Menurut pemimpin salah satu partai, dinasti politik sah saja, asal tidak
ditempuh dengan cara curang atau rekayasa.
Di sisi lain,
politik kekerabatan yang dulu dikenal dengan istilah nepotisme itu juga
dikecam banyak pihak. Pengamat ekonomi politik Ichsanuddin Noorsy
menyebut politik dinasti adalah kemunafikan. Rezim Soeharto pun
ditumbangkan karena tudingan praktek KKN. Tetapi di jaman reformasi
parpol dan elit politisi justru mempraktekkan nepotisme.
Politik dinasti dianggap bertentangan dengan semangat reformasi.
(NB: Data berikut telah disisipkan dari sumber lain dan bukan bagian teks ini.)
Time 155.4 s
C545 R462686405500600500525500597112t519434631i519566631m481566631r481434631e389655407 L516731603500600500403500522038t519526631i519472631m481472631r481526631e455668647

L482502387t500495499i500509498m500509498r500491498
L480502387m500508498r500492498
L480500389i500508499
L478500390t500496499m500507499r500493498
Meski
berpolitik adalah hak setiap orang, akan tetapi praktek politik dinasti
berdampak buruk. Politik dinasti akan menumbuhkan oligarki politik,
serta tidak sehat bagi upaya regenerasi kepemimpinan politik. Kekuasaan
hanya dikuasai oleh beberapa orang yang berasal dari satu keluarga,
tanpa memberikan ruang kepada pihak lain untuk ikut berpartisipasi.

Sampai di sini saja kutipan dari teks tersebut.